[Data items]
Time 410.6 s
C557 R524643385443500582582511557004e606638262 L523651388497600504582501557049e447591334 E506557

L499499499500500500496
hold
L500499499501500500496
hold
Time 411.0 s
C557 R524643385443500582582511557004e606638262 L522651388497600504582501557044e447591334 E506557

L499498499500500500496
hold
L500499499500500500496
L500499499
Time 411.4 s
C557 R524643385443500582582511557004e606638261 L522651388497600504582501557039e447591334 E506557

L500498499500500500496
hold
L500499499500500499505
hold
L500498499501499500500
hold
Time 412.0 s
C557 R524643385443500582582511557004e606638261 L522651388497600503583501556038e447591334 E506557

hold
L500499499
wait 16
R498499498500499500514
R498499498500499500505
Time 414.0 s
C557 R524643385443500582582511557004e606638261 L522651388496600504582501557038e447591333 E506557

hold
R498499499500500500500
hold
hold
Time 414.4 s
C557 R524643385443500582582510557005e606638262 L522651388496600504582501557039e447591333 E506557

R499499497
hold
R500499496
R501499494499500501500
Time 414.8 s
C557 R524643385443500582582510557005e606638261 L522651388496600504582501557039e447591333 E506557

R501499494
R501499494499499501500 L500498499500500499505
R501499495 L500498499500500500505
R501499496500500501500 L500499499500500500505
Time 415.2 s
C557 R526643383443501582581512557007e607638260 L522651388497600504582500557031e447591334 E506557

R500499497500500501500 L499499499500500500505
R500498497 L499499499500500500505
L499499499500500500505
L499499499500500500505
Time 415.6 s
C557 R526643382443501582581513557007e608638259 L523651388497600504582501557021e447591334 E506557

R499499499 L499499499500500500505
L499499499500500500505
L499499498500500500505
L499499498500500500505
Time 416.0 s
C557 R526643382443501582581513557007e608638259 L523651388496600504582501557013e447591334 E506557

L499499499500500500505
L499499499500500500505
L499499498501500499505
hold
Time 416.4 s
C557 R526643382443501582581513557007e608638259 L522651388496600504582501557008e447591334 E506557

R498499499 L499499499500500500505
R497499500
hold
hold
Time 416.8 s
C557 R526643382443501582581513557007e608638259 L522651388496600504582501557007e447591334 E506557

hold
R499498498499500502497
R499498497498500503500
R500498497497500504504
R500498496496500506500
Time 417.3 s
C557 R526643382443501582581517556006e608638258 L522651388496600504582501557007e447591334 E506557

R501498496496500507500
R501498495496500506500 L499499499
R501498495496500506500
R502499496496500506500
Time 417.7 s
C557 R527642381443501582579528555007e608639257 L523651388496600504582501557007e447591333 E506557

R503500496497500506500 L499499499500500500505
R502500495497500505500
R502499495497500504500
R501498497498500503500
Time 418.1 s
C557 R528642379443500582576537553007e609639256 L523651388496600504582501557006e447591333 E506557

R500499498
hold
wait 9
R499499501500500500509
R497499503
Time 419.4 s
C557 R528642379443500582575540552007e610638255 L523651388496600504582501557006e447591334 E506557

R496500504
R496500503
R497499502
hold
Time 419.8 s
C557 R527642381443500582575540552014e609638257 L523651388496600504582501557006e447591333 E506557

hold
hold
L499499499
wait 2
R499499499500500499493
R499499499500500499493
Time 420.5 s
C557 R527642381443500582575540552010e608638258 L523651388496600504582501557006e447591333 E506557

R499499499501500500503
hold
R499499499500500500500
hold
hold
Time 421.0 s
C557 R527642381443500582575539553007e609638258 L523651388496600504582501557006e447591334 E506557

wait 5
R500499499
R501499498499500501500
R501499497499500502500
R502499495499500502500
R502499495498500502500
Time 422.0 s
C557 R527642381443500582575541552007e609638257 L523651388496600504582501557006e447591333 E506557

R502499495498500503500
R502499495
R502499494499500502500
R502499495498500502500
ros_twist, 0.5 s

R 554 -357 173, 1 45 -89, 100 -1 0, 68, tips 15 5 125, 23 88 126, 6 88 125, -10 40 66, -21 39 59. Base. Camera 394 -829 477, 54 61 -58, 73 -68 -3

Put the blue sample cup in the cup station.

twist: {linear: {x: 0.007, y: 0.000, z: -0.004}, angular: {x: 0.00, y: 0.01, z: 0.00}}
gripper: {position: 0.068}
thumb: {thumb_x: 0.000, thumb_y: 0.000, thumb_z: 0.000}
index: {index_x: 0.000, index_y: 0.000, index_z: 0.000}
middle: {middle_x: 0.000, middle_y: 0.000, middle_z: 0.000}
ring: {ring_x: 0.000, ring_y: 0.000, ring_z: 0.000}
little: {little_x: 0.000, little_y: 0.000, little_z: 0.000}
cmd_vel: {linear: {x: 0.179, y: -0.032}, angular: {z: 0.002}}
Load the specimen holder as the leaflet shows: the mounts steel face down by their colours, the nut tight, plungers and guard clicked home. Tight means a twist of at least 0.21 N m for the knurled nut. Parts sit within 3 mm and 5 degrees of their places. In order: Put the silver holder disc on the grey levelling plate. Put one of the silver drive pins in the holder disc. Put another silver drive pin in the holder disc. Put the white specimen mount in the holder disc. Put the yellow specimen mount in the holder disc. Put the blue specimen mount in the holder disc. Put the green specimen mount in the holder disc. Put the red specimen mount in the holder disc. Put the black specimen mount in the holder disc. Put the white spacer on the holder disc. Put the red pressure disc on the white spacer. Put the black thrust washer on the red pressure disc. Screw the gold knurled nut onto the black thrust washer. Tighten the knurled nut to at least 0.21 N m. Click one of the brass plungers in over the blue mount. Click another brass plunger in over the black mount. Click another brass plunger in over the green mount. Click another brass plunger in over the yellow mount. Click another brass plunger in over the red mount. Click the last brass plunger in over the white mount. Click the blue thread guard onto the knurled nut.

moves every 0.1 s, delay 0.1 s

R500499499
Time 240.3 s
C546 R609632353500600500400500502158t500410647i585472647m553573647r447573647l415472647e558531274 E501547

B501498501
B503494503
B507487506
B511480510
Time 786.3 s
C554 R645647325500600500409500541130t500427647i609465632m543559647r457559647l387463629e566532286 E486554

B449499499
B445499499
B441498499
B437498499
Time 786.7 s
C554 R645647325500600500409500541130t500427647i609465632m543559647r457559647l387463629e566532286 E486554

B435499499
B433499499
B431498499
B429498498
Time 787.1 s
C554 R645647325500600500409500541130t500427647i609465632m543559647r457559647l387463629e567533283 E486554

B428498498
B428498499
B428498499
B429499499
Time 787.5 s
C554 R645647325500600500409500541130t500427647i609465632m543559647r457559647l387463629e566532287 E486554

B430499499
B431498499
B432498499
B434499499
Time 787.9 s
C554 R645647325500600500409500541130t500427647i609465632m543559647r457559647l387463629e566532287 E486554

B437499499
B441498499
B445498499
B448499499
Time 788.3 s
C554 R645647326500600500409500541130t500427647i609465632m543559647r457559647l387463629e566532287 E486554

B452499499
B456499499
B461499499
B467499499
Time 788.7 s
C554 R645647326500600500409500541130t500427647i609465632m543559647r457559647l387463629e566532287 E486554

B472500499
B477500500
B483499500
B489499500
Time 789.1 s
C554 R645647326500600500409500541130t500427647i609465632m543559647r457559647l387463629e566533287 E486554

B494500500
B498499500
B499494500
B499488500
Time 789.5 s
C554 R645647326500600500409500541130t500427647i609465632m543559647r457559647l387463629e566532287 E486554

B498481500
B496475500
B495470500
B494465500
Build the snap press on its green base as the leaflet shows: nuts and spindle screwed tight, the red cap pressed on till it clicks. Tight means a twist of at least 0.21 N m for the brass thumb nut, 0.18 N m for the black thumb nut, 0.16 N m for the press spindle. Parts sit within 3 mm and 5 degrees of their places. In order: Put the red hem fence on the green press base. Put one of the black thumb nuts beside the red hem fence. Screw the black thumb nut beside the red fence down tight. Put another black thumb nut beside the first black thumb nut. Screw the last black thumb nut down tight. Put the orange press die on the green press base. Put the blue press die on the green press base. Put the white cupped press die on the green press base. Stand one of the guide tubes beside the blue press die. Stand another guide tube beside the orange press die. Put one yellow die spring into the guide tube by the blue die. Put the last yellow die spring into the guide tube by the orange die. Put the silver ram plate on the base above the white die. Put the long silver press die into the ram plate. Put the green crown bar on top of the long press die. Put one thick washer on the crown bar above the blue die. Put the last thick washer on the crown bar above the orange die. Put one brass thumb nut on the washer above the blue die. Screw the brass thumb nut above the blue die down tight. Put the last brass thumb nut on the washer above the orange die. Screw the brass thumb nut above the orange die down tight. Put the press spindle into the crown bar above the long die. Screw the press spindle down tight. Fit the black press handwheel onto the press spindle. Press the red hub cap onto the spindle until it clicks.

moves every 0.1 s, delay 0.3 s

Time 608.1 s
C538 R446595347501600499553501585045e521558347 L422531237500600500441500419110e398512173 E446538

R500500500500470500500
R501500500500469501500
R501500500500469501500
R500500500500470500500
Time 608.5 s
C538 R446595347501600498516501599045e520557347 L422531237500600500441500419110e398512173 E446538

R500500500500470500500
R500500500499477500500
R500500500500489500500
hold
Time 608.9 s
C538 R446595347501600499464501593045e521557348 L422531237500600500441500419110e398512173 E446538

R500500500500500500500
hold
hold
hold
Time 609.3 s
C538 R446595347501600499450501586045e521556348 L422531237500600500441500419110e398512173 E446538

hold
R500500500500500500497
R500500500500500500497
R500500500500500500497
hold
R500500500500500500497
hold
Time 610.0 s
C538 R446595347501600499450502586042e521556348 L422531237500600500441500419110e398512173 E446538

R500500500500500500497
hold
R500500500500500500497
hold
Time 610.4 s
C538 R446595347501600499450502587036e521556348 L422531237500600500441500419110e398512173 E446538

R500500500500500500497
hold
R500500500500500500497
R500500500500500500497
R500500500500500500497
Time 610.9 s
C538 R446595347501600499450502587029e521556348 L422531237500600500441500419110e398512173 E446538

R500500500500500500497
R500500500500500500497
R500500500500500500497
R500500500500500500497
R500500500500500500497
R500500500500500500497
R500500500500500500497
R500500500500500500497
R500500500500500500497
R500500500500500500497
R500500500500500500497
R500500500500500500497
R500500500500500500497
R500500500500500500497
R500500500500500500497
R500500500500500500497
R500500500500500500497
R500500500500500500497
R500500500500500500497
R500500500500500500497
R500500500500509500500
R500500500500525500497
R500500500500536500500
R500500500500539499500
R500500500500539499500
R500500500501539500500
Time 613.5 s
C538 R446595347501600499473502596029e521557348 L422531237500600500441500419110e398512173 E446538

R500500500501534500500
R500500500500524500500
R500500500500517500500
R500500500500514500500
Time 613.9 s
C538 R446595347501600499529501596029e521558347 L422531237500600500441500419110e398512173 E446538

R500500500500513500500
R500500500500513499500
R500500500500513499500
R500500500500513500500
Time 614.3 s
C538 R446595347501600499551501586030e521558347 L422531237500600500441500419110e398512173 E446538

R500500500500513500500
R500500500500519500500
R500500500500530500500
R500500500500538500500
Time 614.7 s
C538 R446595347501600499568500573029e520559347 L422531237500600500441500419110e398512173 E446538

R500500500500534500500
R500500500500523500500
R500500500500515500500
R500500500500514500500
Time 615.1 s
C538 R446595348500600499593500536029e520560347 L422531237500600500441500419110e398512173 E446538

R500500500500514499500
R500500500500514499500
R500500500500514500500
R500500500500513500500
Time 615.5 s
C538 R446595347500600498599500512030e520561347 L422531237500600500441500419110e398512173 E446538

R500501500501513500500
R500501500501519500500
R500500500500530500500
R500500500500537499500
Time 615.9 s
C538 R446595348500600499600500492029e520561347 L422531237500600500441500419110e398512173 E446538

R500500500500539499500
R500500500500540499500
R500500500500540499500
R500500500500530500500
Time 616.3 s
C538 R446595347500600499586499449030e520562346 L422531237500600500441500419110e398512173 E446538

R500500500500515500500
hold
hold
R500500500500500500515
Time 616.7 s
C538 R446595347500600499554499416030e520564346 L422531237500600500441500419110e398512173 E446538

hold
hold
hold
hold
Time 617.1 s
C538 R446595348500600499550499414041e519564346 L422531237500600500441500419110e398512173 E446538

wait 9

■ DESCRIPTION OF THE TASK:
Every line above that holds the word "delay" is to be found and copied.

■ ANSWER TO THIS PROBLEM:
moves every 0.1 s, delay 0.1 s
moves every 0.1 s, delay 0.3 s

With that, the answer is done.